# Integrations

Integrations give an agent an identity in an external service - most often a GitHub or GitLab account it can act as. Every integration follows the same lifecycle: **link**, the platform delivers the credential to the agent, and **unlink**. This page explains how they work; for the commands, see [Use integrations from the CLI](/cli-integrations/).

## Two levels

### Level 1: per-agent integrations

Every integration is scoped to a single agent - there's no shared credential used by multiple agents. Depending on the mode, the credential is either:

- **Operator-provided** - a PAT or GitHub App private key you supply when linking, or
- **Platform-provisioned** - minted automatically by a credential provider (Level 2).

Either way the credential is stored encrypted and is **never exposed to the agent directly**. Agents retrieve credentials through the enclave's credentials API, which is the chokepoint for auditing, revocation, and (for GitHub Apps) on-demand token minting.

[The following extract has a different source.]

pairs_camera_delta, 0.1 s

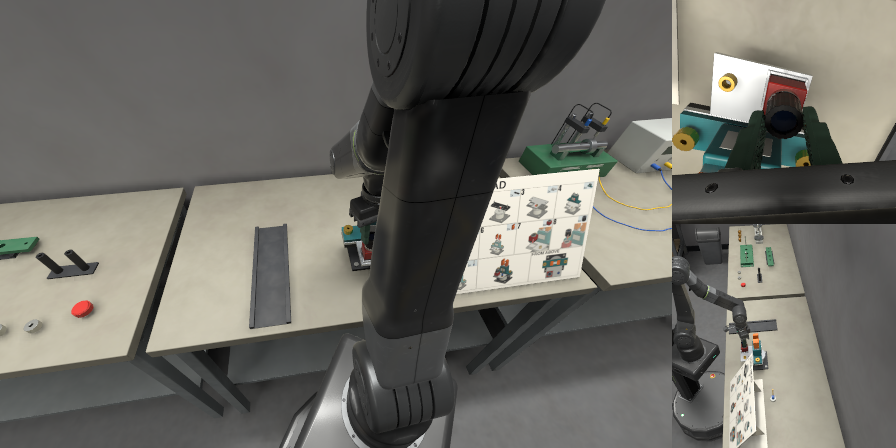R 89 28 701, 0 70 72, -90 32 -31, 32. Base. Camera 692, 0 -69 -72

### Level 2: org-level credential providers

A credential provider is an org-level resource that automates Level 1 provisioning. It holds one privileged identity in the target platform - for example a GitLab token with Owner access to a group - and uses it to **mint a dedicated, scoped identity per agent** on demand. Register it once; from then on, linking an agent mints a fresh identity, and unlinking deprovisions it.

Think of it as an identity vending machine: one privileged credential in, many scoped credentials out - no shared token across agents. Credential providers currently support **GitLab**, in two modes: service account (works on the GitLab.com free tier) and project access token. See [Credential Providers](/gitlab-integration/#credential-providers).

## Integration types

| Category | Providers | Purpose |
|----------|-----------|---------|
| **Integrations** | GitHub, GitLab | Source-code access and identity provisioning |
| **Channels** | Telegram | A way to message the agent |

An agent can have **at most one active integration per provider**. (Telegram is a *channel*, not an integration - see [Configure your agent](/configure-agent/).)

## How linking works

When you link an integration (`dvx agent integration …`), the platform:

1. **Validates** the credential against the external service's API.
2. **Encrypts** it with AES-256-GCM envelope encryption.
3. **Stores** it as an agent secret (`github:token`, `gitlab:token`, …) marked not agent-accessible.
4. **Records** an integration with metadata (username, auth type, external IDs).

Because the secret is marked not agent-accessible, the agent can't read it through the secrets path - it must go through the enclave's credentials endpoint, which lets the platform control how and when the credential is delivered. For PAT integrations the stored token is returned directly; for GitHub Apps the enclave holds the private key and mints a short-lived (1-hour) installation token, so the agent never sees the key.

Unlinking removes the integration, its secrets, and any associated config in one transaction - and, for automated GitLab integrations, deprovisions the identity in GitLab (best-effort).

## Authentication modes

### Personal access token (PAT)

The simplest mode: you provide a token, the platform validates and stores it. Available for GitHub and GitLab. Simple and works on all tiers, but the token is tied to a user account and rotates manually.

### GitHub App

GitHub-specific. Instead of a static token, the platform stores the app's private key and mints short-lived installation tokens on demand. Scoped permissions, automatic rotation, not tied to a user - at the cost of creating and installing a GitHub App.

### Automated (credential provider)

GitLab-specific. The platform uses a [credential provider](/gitlab-integration/#credential-providers) to provision a dedicated GitLab identity per agent - isolated per-agent identities with automatic provisioning and deprovisioning, at the cost of a provider with Owner access to a GitLab group.

See [GitLab Integration](/gitlab-integration/) for the full GitLab guide and [GitHub Integration](/github-integration/) for GitHub.

## Managing integrations

Operators manage integrations with the `dvx` CLI:

```bash
dvx agent integration list <agent>
dvx agent integration gitlab link <agent> --pat <token>
dvx agent integration github link <agent> --pat <token>
dvx agent integration gitlab unlink <agent>
```

Tokens can be passed with `--pat`, piped from stdin, or entered interactively. See [Use integrations from the CLI](/cli-integrations/) for the full workflow, including credential providers.

## Secret naming convention

Integration secrets follow the `provider:key` pattern:

| Secret name | Created by | Description |
|-------------|------------|-------------|
| `github:token` | GitHub PAT integration | GitHub personal access token |
| `github:private_key` | GitHub App integration | GitHub App private key (PEM) |
| `gitlab:token` | GitLab integration (PAT or automated) | GitLab access token |
| `telegram:bot_token` | Telegram channel | Telegram bot token |
| `telegram:allowed_users` | Operator | Comma-separated Telegram user IDs |
| `llmproxy:llm.api_key` | Operator | Org-level LLM API key for the proxy |
| `agent:llmproxy.llm.api_key` | Operator | Per-agent LLM API key (overrides org-level) |

All integration secrets are stored not-agent-accessible - agents reach them through the credentials API, not the secrets API.